Kevin Bookout

Personal information
- Born: March 16, 1983 (age 42) Stroud, Oklahoma
- Nationality: American
- Listed height: 6 ft 8 in (2.03 m)
- Listed weight: 265 lb (120 kg)

Career information
- High school: Stroud (Stroud, Oklahoma)
- College: Oklahoma (2002–2006)
- NBA draft: 2006: undrafted
- Position: Power forward

Career history
- 2007: Rio Grande Valley Vipers

Career highlights
- Second-team Parade All-American (2002);

= Kevin Bookout =

American basketball player (born 1983)

Kevin Bookout (born March 16, 1983) is an American former professional basketball player. Born in Stroud, Oklahoma, he attended Stroud High School where he competed in basketball, baseball, shot put and discus. He played college basketball for the Oklahoma Sooners as he wanted to attend a college with quality basketball and track-and-field programs. While with the Sooners basketball team, Bookout scored 1,018 points and pulled in 682 rebounds.
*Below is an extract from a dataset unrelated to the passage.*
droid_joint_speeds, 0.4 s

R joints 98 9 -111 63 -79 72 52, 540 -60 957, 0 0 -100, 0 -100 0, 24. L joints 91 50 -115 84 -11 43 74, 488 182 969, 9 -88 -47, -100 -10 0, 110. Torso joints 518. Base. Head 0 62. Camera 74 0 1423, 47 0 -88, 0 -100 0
He also participated on the track team and appeared in the 2007 NCAA finals in shot put.

Bookout aspired to earn a spot on the United States shot put team for the 2008 Olympics but delayed his efforts until the 2012 Olympics. He instead played basketball professionally with the Rio Grande Valley Vipers in 2007.

Bookout worked out for the New York Jets of the National Football League (NFL) in 2012.